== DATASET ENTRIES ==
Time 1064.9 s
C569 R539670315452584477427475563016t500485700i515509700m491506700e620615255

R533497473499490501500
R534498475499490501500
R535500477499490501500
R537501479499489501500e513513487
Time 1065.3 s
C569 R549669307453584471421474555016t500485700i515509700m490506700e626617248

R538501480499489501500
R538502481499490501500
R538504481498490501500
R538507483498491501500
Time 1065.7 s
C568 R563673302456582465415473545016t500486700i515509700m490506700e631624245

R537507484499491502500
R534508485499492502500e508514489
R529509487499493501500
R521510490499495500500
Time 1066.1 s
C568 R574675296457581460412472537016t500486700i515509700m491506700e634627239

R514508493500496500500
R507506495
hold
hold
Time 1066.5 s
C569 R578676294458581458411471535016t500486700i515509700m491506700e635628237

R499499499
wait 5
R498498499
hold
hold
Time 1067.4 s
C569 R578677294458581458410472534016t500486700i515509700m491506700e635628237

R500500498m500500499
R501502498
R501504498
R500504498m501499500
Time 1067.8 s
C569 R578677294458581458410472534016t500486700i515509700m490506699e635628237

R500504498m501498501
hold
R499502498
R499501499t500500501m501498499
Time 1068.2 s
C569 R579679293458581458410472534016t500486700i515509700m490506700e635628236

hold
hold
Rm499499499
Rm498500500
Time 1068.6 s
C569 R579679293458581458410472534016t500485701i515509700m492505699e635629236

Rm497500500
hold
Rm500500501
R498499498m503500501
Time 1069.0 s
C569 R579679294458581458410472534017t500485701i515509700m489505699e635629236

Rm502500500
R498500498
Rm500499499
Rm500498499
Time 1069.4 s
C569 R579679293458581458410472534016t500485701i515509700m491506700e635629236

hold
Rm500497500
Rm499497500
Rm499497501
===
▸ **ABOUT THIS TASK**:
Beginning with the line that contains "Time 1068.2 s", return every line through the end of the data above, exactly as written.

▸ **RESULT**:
Time 1068.2 s
C569 R579679293458581458410472534016t500486700i515509700m490506700e635628236

hold
hold
Rm499499499
Rm498500500
Time 1068.6 s
C569 R579679293458581458410472534016t500485701i515509700m492505699e635629236

Rm497500500
hold
Rm500500501
R498499498m503500501
Time 1069.0 s
C569 R579679294458581458410472534017t500485701i515509700m489505699e635629236

Rm502500500
R498500498
Rm500499499
Rm500498499
Time 1069.4 s
C569 R579679293458581458410472534016t500485701i515509700m491506700e635629236

hold
Rm500497500
Rm499497500
Rm499497501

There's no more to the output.